Many of the barriers relating to employment are linked to factors outside of this population’s control as there are only so many jobs available in the current labour market. However, entering self-employment does not have the same limitations as it allows the individual to create a work environment best suited to take advantage of their skills and their skills of their employees and co-workers later down the line, thus creating unique opportunities for growth not only for themselves but others.

Furthermore, self-employment provides a long term solution to the disenfranchisement that a large percentage of this population faces as it empowers individuals to solve the problems in their local communities face, and take advantage of the opportunities for growth within their communities that outsiders are not aware or unsuited to address, thus placing them in a unique position to create successful social enterprises.
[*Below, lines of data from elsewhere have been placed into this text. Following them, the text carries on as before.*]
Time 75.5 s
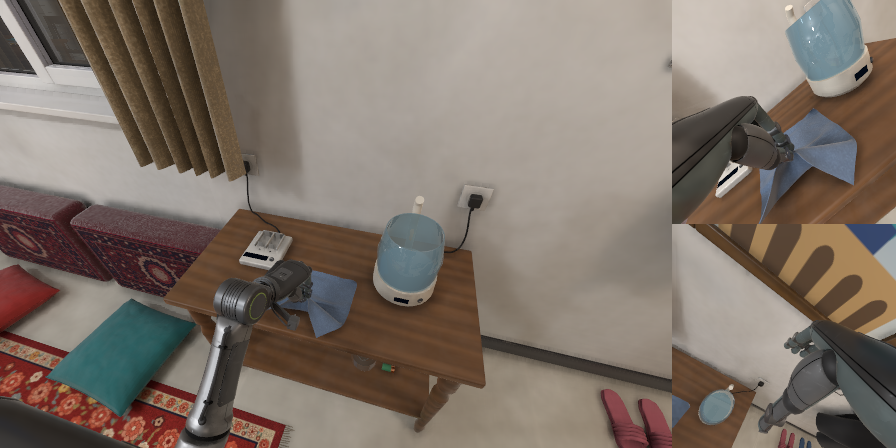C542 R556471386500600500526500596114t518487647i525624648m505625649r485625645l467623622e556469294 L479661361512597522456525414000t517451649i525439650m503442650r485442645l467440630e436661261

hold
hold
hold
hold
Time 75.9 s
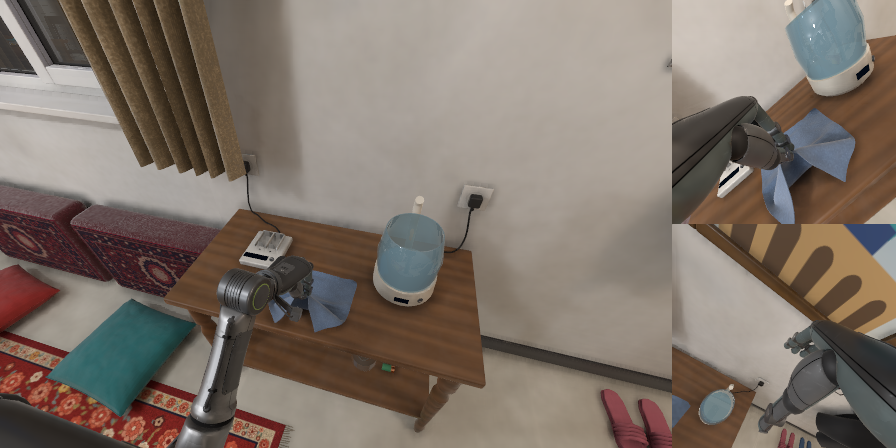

This is why the Centre of African entrepreneurship believes that investing in providing this population with the skills they need to build businesses is a prerequisite for reviving the labour market, so that it is better primed for serving every facet of society in the future.

 

 

 

What the CAE plans to do to address this:

 

From this report it is clear to see that the support this population both needs and wants is the training and mentorship of individuals experienced in business to guide them through the phases of business creation and development, as well as how to successfully build a presence within their chosen industries. The nature of the support needs also to be practical rather than theory based so that upon gaining the knowledge the individuals feel empowered to put what they have learnt into action and see real results.  

 

With the support of CWVYS and in partnership with other CWVYS members, the CAE plans to create a business clinic to provide business idea development, and a network and mentorship programme to provide these young people with the support and knowledge necessary to ensure they are able to succeed in the work of entrepreneurship.